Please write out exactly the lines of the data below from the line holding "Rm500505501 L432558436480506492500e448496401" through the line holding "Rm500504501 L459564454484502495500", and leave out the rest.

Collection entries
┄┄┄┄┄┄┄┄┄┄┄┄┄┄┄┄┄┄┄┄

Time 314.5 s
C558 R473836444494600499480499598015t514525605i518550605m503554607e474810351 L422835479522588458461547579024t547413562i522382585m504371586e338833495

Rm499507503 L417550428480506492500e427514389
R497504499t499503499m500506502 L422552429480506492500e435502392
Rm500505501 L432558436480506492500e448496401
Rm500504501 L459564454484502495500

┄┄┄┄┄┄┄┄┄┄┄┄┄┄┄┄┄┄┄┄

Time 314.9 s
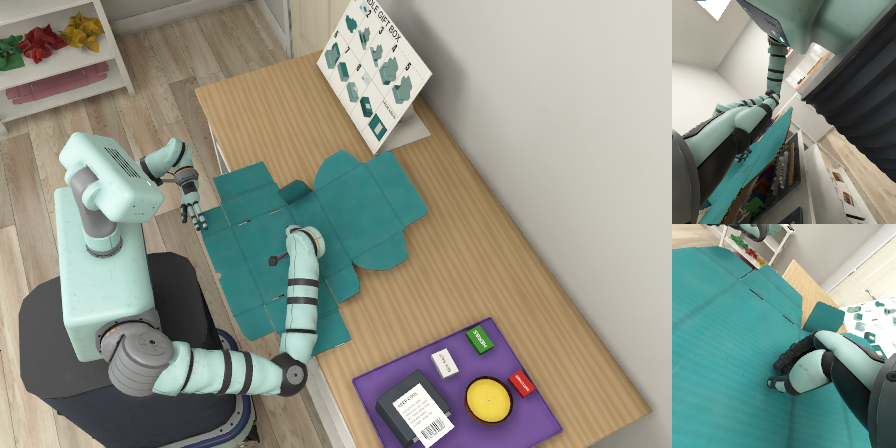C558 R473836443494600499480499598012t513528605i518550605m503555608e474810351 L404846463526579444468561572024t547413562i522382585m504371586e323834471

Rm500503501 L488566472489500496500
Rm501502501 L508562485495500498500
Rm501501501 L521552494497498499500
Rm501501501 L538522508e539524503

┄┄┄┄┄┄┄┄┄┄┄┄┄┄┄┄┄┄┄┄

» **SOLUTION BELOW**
Rm500505501 L432558436480506492500e448496401
Rm500504501 L459564454484502495500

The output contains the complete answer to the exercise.